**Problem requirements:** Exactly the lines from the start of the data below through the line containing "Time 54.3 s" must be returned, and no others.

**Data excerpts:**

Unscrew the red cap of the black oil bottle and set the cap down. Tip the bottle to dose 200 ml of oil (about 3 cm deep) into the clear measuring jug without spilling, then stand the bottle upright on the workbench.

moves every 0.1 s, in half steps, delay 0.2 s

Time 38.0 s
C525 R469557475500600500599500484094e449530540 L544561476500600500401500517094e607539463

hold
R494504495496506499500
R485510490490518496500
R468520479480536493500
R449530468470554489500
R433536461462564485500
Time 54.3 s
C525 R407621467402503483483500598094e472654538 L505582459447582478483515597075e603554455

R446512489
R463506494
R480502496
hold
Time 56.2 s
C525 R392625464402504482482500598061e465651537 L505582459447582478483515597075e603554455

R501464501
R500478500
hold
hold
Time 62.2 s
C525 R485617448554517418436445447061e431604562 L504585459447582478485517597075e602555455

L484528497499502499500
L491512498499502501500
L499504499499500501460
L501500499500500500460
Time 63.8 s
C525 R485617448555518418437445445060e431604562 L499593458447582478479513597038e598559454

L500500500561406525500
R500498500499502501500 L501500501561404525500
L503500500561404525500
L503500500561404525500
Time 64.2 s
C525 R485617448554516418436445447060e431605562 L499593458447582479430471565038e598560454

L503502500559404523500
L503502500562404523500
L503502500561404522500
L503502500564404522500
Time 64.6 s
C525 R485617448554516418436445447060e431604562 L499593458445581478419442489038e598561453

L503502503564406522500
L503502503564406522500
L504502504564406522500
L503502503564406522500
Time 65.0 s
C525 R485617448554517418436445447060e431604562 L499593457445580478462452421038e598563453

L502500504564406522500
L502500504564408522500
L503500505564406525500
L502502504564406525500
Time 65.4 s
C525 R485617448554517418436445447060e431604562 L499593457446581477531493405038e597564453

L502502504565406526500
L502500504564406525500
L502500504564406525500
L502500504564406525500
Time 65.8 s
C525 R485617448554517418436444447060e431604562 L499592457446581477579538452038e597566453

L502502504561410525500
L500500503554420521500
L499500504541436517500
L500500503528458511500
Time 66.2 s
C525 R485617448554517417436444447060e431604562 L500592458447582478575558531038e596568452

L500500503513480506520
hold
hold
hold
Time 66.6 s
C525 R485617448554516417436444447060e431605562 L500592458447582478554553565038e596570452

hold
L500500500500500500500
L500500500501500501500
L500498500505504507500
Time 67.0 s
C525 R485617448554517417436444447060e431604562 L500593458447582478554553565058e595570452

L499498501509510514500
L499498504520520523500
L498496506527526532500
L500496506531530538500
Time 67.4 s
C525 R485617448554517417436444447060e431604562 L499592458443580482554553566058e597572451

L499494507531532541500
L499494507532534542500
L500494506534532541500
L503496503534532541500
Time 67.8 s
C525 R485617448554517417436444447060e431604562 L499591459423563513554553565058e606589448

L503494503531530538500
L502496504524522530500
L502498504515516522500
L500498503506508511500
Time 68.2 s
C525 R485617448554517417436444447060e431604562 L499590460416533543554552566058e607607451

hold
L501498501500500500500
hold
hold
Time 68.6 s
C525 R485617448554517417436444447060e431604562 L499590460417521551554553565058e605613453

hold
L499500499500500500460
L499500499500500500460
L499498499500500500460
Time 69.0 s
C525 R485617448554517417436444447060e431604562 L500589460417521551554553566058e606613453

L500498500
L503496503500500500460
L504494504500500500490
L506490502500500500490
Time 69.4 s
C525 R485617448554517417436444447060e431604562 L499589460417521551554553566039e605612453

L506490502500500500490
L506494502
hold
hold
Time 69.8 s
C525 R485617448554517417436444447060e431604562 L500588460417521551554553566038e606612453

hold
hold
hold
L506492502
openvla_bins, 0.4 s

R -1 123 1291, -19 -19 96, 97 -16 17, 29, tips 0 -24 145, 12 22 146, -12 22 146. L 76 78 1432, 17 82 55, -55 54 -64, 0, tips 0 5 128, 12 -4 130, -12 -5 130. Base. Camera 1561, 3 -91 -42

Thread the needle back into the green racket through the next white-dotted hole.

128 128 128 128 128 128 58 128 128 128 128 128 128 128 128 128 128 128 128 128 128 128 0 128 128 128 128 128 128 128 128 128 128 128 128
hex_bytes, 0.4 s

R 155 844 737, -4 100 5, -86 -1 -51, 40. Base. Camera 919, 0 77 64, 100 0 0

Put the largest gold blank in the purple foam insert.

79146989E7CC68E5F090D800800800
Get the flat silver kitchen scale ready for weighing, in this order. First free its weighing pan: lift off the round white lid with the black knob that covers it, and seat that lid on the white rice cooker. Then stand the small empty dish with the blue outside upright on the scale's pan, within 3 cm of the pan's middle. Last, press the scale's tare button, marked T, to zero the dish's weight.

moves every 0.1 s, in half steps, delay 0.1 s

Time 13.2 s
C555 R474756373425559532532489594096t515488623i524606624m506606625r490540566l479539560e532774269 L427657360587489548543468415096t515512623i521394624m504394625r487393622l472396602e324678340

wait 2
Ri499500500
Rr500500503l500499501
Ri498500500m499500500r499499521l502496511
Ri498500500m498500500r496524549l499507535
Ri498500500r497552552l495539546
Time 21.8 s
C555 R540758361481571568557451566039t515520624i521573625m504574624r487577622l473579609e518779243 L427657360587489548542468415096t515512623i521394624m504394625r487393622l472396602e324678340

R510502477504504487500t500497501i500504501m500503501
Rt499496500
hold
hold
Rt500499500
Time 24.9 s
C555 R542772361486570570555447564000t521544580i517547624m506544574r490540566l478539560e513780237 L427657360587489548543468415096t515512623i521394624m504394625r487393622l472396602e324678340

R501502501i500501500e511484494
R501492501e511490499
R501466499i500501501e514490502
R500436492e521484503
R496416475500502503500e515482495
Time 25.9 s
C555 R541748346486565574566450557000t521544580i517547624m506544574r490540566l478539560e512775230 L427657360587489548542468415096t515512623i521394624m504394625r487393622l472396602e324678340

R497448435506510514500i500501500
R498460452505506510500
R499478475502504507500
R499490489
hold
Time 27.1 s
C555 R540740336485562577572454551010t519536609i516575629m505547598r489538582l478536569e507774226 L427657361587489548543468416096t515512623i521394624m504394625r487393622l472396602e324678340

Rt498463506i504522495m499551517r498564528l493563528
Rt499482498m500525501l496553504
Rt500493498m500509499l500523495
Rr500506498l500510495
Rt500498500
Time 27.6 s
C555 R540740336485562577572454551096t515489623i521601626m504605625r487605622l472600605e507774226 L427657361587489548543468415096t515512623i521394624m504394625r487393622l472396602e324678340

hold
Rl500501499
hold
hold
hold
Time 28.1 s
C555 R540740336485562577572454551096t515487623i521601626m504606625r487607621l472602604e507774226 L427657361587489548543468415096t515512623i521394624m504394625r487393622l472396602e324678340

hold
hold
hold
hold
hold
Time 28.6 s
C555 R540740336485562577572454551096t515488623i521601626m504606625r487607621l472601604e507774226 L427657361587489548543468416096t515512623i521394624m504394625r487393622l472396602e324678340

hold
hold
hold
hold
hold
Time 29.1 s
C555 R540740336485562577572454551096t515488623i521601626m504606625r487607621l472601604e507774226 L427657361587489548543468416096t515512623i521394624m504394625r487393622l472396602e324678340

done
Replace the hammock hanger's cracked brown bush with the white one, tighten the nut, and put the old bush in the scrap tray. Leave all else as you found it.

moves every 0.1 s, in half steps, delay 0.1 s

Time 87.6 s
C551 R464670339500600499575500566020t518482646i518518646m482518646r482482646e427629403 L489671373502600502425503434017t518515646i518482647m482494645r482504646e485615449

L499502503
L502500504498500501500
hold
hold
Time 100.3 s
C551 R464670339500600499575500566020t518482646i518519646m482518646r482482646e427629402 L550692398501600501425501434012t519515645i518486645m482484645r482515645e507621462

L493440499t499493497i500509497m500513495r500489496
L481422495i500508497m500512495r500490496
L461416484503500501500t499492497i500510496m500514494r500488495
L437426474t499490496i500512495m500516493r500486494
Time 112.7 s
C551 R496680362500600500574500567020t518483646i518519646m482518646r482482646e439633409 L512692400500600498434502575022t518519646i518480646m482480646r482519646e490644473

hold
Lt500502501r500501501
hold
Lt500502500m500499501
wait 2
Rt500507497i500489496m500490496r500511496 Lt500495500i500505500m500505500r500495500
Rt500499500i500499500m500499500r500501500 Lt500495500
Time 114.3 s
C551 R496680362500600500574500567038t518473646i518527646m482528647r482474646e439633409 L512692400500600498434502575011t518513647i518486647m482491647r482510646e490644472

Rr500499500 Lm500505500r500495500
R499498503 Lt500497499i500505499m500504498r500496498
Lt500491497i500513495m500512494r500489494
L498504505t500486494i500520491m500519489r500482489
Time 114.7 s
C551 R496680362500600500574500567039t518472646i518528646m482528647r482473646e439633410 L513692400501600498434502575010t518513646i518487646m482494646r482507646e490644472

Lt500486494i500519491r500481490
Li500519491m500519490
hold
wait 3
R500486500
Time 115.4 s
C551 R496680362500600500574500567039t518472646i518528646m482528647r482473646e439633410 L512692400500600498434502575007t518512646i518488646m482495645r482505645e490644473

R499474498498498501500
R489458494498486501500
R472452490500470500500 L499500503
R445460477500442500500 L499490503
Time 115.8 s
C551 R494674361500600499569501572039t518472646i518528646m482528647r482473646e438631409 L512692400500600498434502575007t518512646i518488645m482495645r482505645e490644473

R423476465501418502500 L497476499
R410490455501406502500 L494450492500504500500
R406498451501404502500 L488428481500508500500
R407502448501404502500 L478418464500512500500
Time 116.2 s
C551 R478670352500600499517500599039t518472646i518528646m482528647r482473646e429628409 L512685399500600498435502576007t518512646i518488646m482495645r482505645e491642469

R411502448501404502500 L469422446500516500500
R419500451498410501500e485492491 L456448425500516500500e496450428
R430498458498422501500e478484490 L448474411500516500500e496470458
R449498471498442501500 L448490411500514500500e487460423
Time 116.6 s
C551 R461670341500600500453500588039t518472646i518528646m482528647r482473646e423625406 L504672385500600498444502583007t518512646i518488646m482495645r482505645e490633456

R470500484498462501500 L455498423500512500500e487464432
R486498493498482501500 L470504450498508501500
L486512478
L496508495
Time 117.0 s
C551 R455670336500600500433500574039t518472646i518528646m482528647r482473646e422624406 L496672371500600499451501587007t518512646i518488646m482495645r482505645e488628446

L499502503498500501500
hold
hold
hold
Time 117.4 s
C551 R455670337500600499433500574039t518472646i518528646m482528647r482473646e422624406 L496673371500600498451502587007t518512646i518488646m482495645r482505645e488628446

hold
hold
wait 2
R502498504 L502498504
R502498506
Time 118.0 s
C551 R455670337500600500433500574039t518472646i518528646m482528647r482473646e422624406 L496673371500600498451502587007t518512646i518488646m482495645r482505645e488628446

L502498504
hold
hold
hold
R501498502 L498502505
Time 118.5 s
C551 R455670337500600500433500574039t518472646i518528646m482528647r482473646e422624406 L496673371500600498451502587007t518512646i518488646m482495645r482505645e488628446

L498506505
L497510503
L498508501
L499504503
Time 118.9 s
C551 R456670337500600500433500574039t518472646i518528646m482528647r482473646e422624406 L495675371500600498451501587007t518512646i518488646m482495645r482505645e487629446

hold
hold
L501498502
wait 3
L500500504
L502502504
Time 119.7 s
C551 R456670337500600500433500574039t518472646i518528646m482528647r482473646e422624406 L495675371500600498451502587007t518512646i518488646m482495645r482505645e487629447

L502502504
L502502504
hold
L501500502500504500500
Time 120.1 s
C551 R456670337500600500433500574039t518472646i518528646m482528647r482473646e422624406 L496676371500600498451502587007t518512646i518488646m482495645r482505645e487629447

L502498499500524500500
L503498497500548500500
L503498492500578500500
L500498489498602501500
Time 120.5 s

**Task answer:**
Unscrew the red cap of the black oil bottle and set the cap down. Tip the bottle to dose 200 ml of oil (about 3 cm deep) into the clear measuring jug without spilling, then stand the bottle upright on the workbench.

moves every 0.1 s, in half steps, delay 0.2 s

Time 38.0 s
C525 R469557475500600500599500484094e449530540 L544561476500600500401500517094e607539463

hold
R494504495496506499500
R485510490490518496500
R468520479480536493500
R449530468470554489500
R433536461462564485500
Time 54.3 s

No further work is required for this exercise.